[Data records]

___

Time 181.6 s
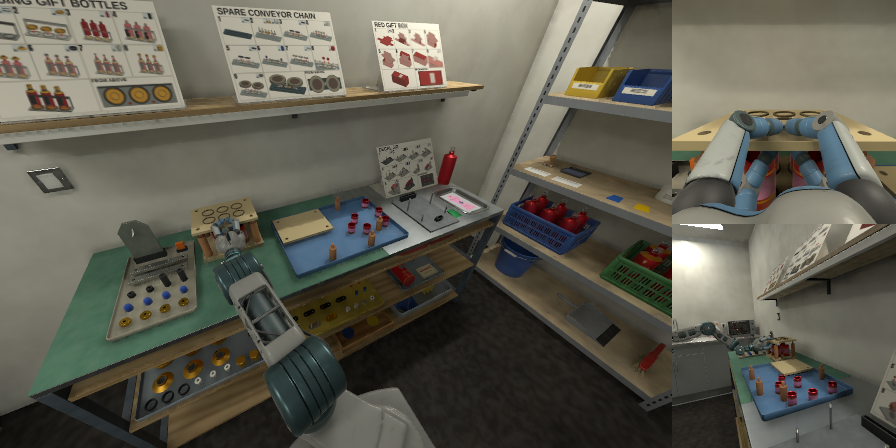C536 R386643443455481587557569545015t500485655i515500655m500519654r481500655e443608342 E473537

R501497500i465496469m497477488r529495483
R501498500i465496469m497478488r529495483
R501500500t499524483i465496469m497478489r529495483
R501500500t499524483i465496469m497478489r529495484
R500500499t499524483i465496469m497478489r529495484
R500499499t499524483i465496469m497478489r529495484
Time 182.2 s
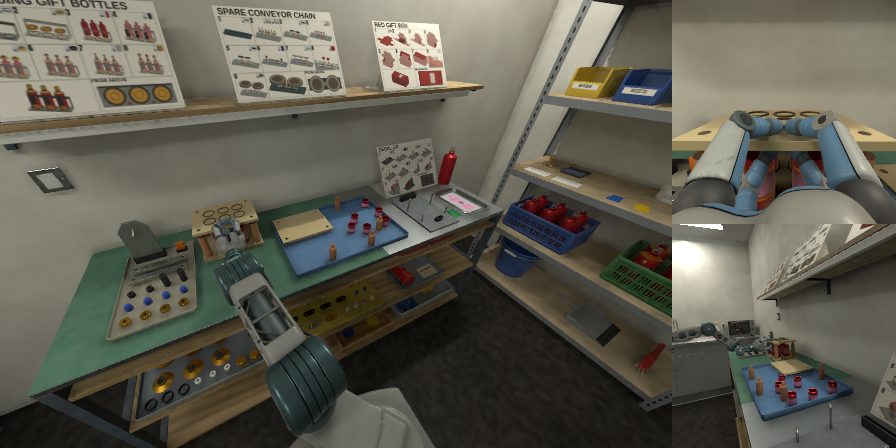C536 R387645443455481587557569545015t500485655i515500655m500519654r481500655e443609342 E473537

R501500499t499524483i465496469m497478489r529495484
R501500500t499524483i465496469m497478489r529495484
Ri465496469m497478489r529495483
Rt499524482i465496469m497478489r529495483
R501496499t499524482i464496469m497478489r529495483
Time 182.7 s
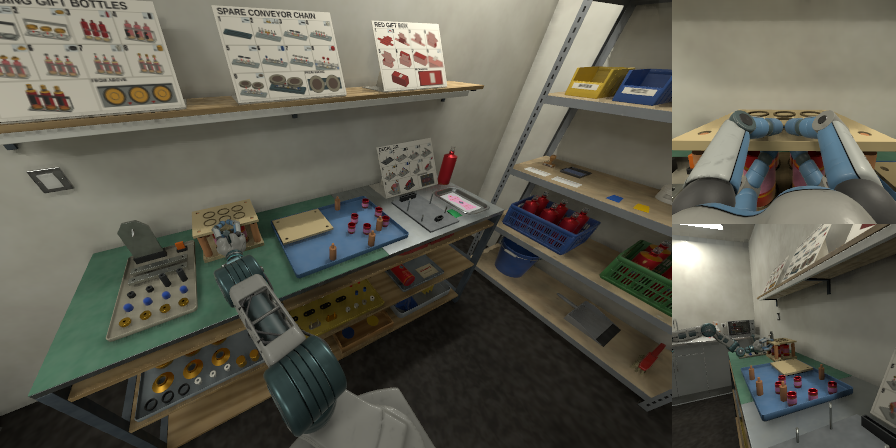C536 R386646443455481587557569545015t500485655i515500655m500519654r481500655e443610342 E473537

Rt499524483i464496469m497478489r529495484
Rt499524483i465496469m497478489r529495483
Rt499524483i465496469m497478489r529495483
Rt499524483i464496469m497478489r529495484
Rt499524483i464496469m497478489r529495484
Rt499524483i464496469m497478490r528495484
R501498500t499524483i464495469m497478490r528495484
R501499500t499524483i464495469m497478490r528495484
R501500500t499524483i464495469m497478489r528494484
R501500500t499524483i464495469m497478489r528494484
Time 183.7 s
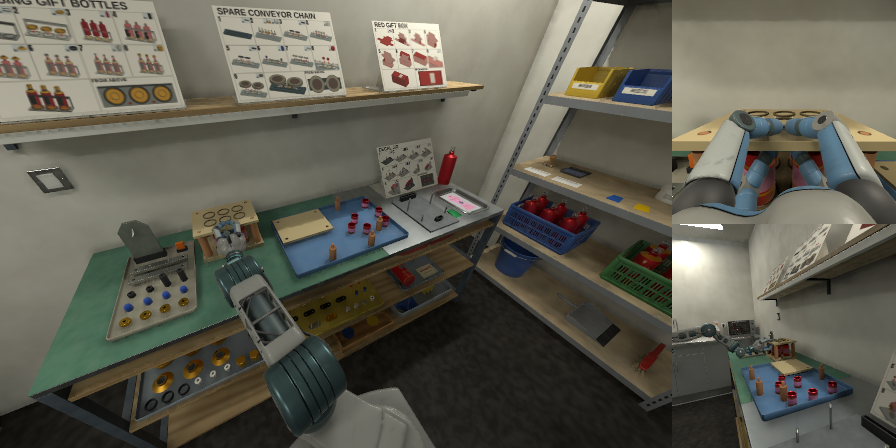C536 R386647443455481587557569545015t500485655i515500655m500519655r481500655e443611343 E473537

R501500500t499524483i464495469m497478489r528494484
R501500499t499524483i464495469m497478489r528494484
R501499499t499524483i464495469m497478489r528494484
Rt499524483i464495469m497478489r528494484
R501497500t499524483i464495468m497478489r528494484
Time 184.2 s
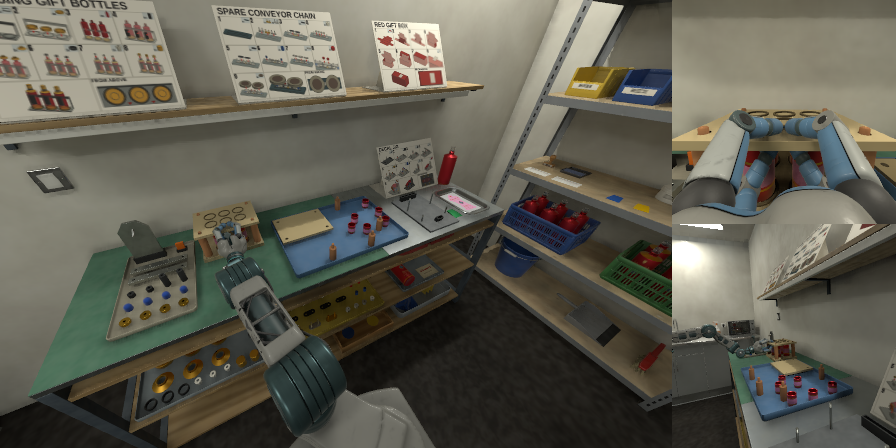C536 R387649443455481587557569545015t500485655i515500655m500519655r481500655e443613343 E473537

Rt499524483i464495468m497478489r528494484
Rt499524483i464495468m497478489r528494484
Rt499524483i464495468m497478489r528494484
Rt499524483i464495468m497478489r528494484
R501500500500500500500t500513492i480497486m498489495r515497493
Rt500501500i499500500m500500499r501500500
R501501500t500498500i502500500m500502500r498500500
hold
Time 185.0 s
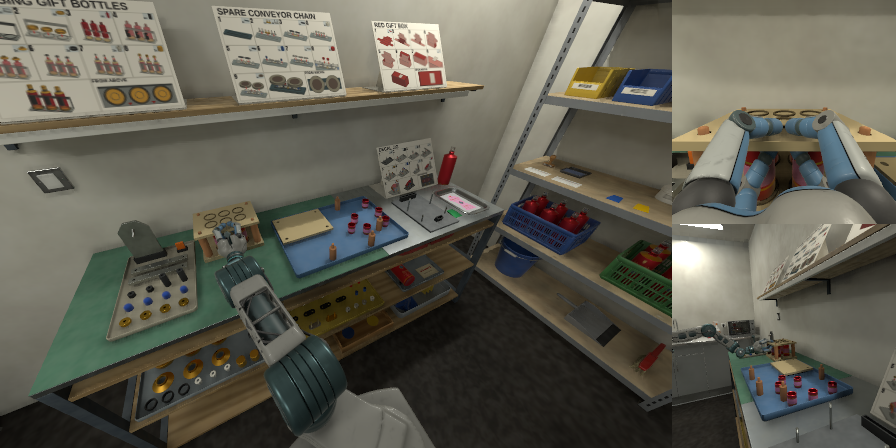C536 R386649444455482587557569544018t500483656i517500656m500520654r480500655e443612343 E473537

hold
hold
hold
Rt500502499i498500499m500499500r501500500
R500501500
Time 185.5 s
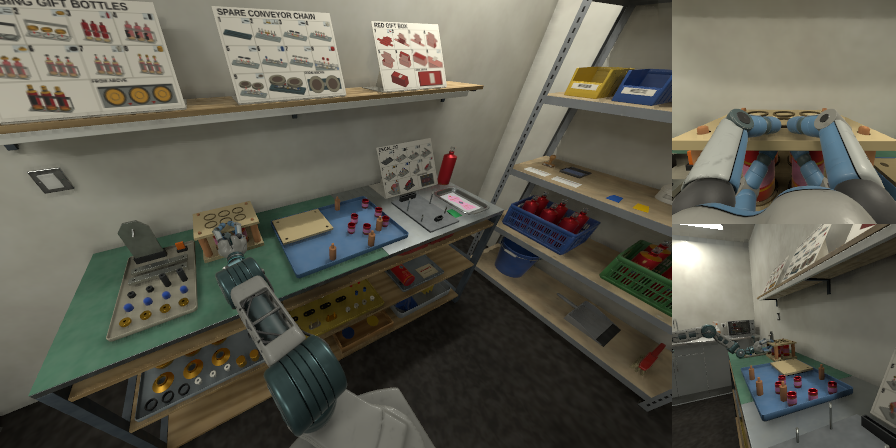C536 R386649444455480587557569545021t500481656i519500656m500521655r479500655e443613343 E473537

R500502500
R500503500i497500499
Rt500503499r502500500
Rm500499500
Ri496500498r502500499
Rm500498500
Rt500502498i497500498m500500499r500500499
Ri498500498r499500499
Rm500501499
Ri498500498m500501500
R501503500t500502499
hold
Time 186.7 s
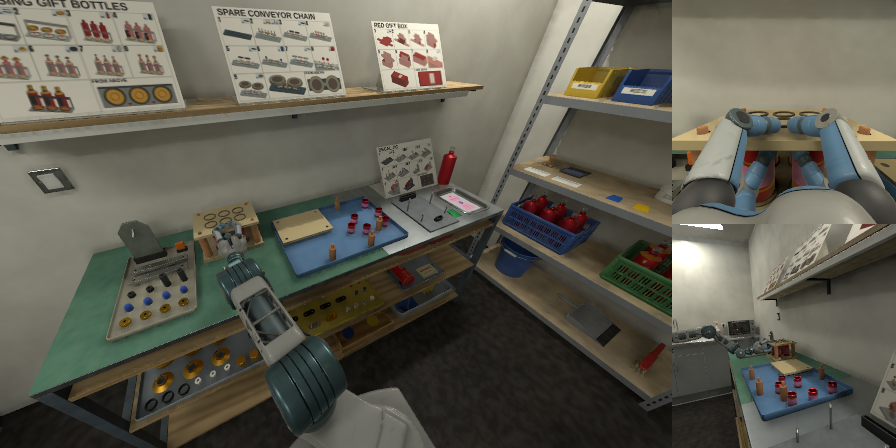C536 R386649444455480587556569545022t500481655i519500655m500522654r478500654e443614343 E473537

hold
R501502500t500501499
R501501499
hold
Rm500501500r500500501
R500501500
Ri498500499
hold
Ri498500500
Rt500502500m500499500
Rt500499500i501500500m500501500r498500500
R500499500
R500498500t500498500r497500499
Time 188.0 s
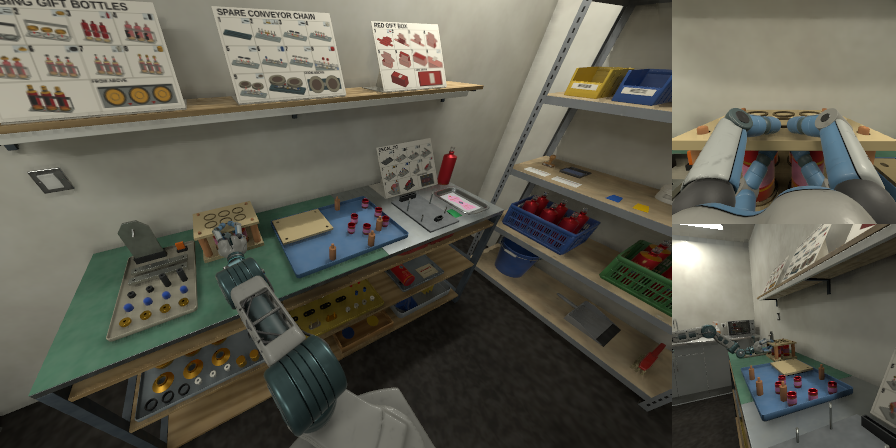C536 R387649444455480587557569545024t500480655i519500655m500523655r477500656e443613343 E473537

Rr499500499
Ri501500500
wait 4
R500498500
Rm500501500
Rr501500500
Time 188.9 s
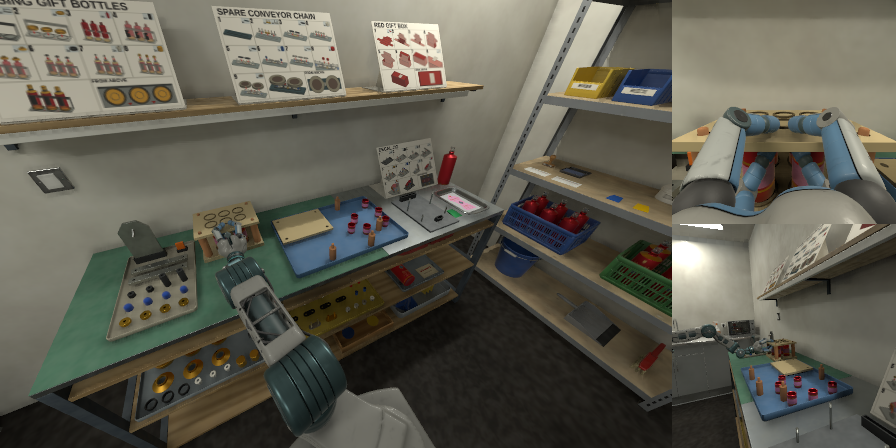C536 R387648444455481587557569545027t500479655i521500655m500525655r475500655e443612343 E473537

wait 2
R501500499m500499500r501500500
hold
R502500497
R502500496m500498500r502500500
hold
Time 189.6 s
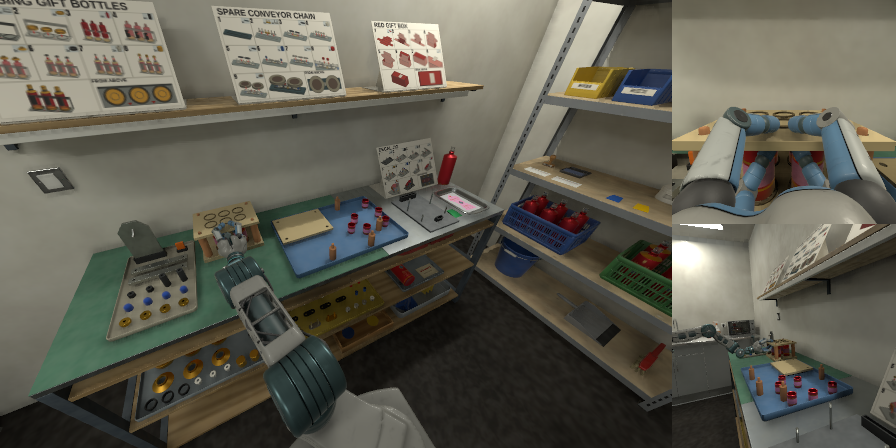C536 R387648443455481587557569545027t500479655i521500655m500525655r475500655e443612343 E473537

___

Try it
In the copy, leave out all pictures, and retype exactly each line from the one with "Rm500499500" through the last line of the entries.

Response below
Rm500499500
Ri496500498r502500499
Rm500498500
Rt500502498i497500498m500500499r500500499
Ri498500498r499500499
Rm500501499
Ri498500498m500501500
R501503500t500502499
hold
Time 186.7 s
C536 R386649444455480587556569545022t500481655i519500655m500522654r478500654e443614343 E473537

hold
R501502500t500501499
R501501499
hold
Rm500501500r500500501
R500501500
Ri498500499
hold
Ri498500500
Rt500502500m500499500
Rt500499500i501500500m500501500r498500500
R500499500
R500498500t500498500r497500499
Time 188.0 s
C536 R387649444455480587557569545024t500480655i519500655m500523655r477500656e443613343 E473537

Rr499500499
Ri501500500
wait 4
R500498500
Rm500501500
Rr501500500
Time 188.9 s
C536 R387648444455481587557569545027t500479655i521500655m500525655r475500655e443612343 E473537

wait 2
R501500499m500499500r501500500
hold
R502500497
R502500496m500498500r502500500
hold
Time 189.6 s
C536 R387648443455481587557569545027t500479655i521500655m500525655r475500655e443612343 E473537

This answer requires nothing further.